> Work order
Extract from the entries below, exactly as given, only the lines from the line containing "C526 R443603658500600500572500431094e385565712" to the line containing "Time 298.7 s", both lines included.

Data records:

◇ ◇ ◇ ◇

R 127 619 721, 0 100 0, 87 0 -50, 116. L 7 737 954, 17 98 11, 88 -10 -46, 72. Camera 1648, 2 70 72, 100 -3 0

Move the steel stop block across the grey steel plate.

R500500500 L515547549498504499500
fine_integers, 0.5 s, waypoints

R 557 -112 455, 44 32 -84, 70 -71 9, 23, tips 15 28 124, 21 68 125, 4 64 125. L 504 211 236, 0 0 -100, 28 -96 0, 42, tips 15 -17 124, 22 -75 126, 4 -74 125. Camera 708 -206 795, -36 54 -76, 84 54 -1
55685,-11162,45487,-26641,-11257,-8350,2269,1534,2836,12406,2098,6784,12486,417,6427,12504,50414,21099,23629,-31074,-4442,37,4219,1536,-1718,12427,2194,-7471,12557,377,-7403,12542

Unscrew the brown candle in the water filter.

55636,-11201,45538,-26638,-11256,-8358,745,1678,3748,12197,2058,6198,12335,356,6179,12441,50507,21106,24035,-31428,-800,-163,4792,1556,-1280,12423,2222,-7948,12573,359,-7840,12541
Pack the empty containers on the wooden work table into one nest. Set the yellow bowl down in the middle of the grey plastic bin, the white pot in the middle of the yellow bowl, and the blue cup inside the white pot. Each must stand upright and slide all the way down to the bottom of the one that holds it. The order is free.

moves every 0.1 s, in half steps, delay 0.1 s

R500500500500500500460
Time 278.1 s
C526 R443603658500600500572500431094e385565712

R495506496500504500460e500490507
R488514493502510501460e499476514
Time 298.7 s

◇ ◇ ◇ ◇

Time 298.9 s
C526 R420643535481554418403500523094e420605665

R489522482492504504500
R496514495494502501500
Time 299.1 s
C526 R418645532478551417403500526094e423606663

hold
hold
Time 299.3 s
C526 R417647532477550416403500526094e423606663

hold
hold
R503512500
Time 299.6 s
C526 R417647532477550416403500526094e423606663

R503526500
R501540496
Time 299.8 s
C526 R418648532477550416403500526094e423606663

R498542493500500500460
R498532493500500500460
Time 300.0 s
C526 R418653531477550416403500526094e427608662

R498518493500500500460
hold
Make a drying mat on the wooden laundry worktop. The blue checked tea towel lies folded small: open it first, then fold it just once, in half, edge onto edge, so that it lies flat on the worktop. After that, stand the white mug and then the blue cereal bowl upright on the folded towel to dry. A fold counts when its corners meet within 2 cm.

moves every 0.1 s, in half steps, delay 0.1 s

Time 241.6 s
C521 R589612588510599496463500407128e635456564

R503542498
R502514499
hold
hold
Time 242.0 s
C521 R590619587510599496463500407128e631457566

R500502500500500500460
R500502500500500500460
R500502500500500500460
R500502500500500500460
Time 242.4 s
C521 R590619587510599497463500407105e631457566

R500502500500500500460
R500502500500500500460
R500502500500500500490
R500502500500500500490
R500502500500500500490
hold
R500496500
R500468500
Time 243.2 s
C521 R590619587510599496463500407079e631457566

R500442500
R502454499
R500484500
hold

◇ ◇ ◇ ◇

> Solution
C526 R443603658500600500572500431094e385565712

R495506496500504500460e500490507
R488514493502510501460e499476514
Time 298.7 s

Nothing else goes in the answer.